Casi todos los actores del filme han muerto ya hace años, entre ellos el gran director John Huston, que interpreta a Hannaford. Mercedes McCambridge, Edmond O’Brien, Lili Palmer, Norman Foster y Cameron Mitchell, para citar solo algunos. Huston interpreta el personaje de Hannaford, era la idea de Welles, como un machista envejecido, nostálgico de su virilidad y con fuertes tendencias homosexuales hacia el joven motociclista, algo que Welles había escrito muchos años atrás, un guion concebido como una burla a Hemingway, a quien invitaba a salir del clóset, en el cual un envejecido y machista escritor, nostálgico de su virilidad perdida, se obsesiona con un joven torero. La mujer que se pasea desnuda por el filme dentro del filme es Oja Kodar, su compañera de entonces y coproductora del filme.

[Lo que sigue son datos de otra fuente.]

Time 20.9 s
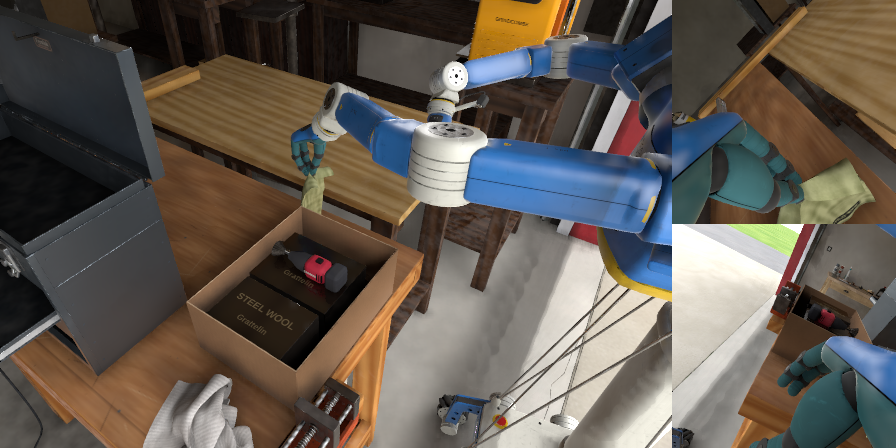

Entre los directores presentes en la fiesta se encuentran Claude Chabrol, Gary Garver, Henry Jaglom y Peter Bogdanovich. En otro giro ambivalente, no se sabrá nunca si a propósito o no, Bogdanovich, con quien Welles tuvo una relación caótica y bipolar, parece haber sido el encargado de restaurar y editar el material, junto con Gary Garver, un realizador menos conocido pero que había trabajado varias veces con Welles como director de fotografía y como codirector. Los créditos no aclaran quién se encargó de qué. Un indicador de responsabilidades es que Bogdanovich narra la introducción, muy wellesiana, pero añade algo que me molestó, menciona que: “Esto fue antes de los teléfonos celulares…” lo cual le da un toque post-mortem contemporáneo, a un filme hecho en los años setenta. Esto suena a un intento de apropiarse de la paternidad final de la película y me sonó como una violación intelectual. La música, añadida recientemente en la edición final, es un excelente aporte de Michel Legrand.

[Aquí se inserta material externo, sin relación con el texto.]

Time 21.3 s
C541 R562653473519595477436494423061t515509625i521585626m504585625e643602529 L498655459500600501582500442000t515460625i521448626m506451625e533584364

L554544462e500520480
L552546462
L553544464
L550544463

En fin, Welles el hechicero, con su incompleto guion, su prodigiosa y sincopada edición, su ausencia de la pantalla y sus juegos de espejos, nos suelta su última carcajada a todos, productores, actores, cineastas y espectadores, desde la tumba o, quizás nunca lo sabremos, desde mucho antes.

The Other Side of the Wind (Francia/Irán/Estados Unidos, 1970-2018). Dirección: Orson Welles. Guion: Orson Welles y Oja Kodar (y Dios sabe cuantas otras manos a posteriori). Director de fotografía: Gary Graver. Con: John Huston, Lili Palmer, Susan Strasberg y Cameron Mitchell.

Estrenado por Netflix, en streaming.